I don't know if she is making a full out of me or what. She looks at me without saying a word.
"I am marrying Khanyi." I blurted out unexpectedly. She doesn't respond but nervously smiles. "I asked for Baba Omdala to handle everything for me since he is the only one by myside at the moment and the person who understands me since Mkhuleko is not around."
She gasps. "Why would call that man when you have me." I look at her in disbelief.
"Because you never really cared about me."
"That is not true! I care about you!" She shouts.
"Then you have a funny way of showing it. When I started therapy, my therapist told me she cared. She didn't volunteer to get this information. I asked.

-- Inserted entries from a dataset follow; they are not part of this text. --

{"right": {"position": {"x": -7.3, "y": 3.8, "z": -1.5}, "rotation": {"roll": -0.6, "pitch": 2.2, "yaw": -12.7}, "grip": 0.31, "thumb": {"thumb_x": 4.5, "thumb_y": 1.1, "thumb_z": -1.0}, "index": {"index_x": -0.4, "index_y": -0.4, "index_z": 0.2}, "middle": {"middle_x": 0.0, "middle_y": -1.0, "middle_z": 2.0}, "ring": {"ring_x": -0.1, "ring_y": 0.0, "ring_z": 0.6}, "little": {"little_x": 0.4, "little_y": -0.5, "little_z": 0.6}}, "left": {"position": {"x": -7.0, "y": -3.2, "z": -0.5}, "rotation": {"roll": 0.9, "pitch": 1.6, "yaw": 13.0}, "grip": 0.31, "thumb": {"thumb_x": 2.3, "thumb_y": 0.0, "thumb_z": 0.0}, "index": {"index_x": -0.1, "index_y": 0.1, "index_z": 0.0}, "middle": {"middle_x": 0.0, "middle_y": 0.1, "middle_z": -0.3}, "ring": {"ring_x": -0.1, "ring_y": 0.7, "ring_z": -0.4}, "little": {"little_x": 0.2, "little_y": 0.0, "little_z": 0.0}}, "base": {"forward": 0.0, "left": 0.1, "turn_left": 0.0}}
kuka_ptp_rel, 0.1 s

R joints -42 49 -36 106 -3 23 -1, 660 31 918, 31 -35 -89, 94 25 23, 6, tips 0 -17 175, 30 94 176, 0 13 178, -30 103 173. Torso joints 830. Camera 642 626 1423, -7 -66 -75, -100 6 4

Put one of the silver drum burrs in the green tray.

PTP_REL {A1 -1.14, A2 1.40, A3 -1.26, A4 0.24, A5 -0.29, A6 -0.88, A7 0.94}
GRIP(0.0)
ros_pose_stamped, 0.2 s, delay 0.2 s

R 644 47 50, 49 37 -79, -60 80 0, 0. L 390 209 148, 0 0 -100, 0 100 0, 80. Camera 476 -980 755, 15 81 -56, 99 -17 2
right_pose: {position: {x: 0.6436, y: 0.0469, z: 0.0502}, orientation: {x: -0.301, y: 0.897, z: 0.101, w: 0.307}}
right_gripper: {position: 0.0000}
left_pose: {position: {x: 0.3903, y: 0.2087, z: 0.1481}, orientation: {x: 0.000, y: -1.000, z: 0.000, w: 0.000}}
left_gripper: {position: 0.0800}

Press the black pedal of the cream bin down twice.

So, she told me she cared, but I didn't believe her. Over time I asked her if she cared many times. She always said she did. I never believed her. Then I started to open to her, even though I didn't believe she cared about me. I told her some secrets. I told her things I was ashamed of. I expected her to throw me in the trash. She didn't throw me in the trash. She listened. She helped me understand my family, myself, the things that happened to me. She showed up again, again, and again. I never felt judged. I was never in trouble with her. She taught me to be honest. One day I asked her why she didn't throw me away. She said, 'Because you matter, what happens to you matters.' For some reason I let her words in, I believed her. I think I was finally able to believe her because I finally cared about myself. I finally began to see myself as lovable and worthy -- human. Some people bring light and happiness to me. Khanyi brings that spark in me. I noticed how I mentioned Khanyi being Mkhuleko's ex. You drastically changed. And today I have finally confirmed that I was never loved by you. I was never your priority and I have accepted it. I would rather have people like Baba Omdala who care about me to guide me in this. Just so you know. I am done trying to find love in you." I walked away leaving her standing. My heart for her is closed off!